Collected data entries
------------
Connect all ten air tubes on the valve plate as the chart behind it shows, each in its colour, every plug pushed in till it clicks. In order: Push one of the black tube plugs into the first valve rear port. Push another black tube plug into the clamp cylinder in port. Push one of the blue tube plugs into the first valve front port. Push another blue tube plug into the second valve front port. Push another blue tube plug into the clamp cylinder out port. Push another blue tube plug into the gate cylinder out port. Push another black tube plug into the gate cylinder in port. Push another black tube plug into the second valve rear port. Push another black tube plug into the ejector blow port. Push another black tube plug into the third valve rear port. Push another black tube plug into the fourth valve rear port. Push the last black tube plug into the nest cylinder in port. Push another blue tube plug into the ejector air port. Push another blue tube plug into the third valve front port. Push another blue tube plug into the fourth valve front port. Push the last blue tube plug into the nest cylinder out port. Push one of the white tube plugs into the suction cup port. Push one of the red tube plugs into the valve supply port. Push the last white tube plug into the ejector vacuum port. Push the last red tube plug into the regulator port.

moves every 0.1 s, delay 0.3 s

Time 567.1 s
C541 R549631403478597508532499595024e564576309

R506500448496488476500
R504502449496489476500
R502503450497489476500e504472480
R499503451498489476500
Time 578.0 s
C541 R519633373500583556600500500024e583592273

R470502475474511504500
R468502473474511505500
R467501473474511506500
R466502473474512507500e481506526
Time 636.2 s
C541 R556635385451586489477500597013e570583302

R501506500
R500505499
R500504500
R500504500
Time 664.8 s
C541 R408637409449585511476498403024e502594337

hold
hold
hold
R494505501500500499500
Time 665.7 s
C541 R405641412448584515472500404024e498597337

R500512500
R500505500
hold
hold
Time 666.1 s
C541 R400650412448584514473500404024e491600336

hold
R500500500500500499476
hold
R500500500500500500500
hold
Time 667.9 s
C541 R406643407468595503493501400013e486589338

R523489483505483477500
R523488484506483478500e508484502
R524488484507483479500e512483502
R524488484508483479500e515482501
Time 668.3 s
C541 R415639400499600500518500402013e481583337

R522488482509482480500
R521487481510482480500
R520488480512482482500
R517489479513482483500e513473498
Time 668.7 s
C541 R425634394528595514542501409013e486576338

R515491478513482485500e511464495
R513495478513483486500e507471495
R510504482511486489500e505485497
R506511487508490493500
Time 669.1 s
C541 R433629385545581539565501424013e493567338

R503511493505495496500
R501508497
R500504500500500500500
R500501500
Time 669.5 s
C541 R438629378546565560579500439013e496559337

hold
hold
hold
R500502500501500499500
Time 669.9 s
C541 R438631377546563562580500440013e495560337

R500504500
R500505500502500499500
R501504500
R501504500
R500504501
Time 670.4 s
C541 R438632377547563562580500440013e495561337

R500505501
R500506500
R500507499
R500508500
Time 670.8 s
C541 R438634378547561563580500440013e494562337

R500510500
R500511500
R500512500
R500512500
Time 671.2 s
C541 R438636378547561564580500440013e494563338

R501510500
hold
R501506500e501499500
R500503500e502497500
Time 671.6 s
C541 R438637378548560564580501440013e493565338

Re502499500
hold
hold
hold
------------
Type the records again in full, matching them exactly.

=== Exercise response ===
Connect all ten air tubes on the valve plate as the chart behind it shows, each in its colour, every plug pushed in till it clicks. In order: Push one of the black tube plugs into the first valve rear port. Push another black tube plug into the clamp cylinder in port. Push one of the blue tube plugs into the first valve front port. Push another blue tube plug into the second valve front port. Push another blue tube plug into the clamp cylinder out port. Push another blue tube plug into the gate cylinder out port. Push another black tube plug into the gate cylinder in port. Push another black tube plug into the second valve rear port. Push another black tube plug into the ejector blow port. Push another black tube plug into the third valve rear port. Push another black tube plug into the fourth valve rear port. Push the last black tube plug into the nest cylinder in port. Push another blue tube plug into the ejector air port. Push another blue tube plug into the third valve front port. Push another blue tube plug into the fourth valve front port. Push the last blue tube plug into the nest cylinder out port. Push one of the white tube plugs into the suction cup port. Push one of the red tube plugs into the valve supply port. Push the last white tube plug into the ejector vacuum port. Push the last red tube plug into the regulator port.

moves every 0.1 s, delay 0.3 s

Time 567.1 s
C541 R549631403478597508532499595024e564576309

R506500448496488476500
R504502449496489476500
R502503450497489476500e504472480
R499503451498489476500
Time 578.0 s
C541 R519633373500583556600500500024e583592273

R470502475474511504500
R468502473474511505500
R467501473474511506500
R466502473474512507500e481506526
Time 636.2 s
C541 R556635385451586489477500597013e570583302

R501506500
R500505499
R500504500
R500504500
Time 664.8 s
C541 R408637409449585511476498403024e502594337

hold
hold
hold
R494505501500500499500
Time 665.7 s
C541 R405641412448584515472500404024e498597337

R500512500
R500505500
hold
hold
Time 666.1 s
C541 R400650412448584514473500404024e491600336

hold
R500500500500500499476
hold
R500500500500500500500
hold
Time 667.9 s
C541 R406643407468595503493501400013e486589338

R523489483505483477500
R523488484506483478500e508484502
R524488484507483479500e512483502
R524488484508483479500e515482501
Time 668.3 s
C541 R415639400499600500518500402013e481583337

R522488482509482480500
R521487481510482480500
R520488480512482482500
R517489479513482483500e513473498
Time 668.7 s
C541 R425634394528595514542501409013e486576338

R515491478513482485500e511464495
R513495478513483486500e507471495
R510504482511486489500e505485497
R506511487508490493500
Time 669.1 s
C541 R433629385545581539565501424013e493567338

R503511493505495496500
R501508497
R500504500500500500500
R500501500
Time 669.5 s
C541 R438629378546565560579500439013e496559337

hold
hold
hold
R500502500501500499500
Time 669.9 s
C541 R438631377546563562580500440013e495560337

R500504500
R500505500502500499500
R501504500
R501504500
R500504501
Time 670.4 s
C541 R438632377547563562580500440013e495561337

R500505501
R500506500
R500507499
R500508500
Time 670.8 s
C541 R438634378547561563580500440013e494562337

R500510500
R500511500
R500512500
R500512500
Time 671.2 s
C541 R438636378547561564580500440013e494563338

R501510500
hold
R501506500e501499500
R500503500e502497500
Time 671.6 s
C541 R438637378548560564580501440013e493565338

Re502499500
hold
hold
hold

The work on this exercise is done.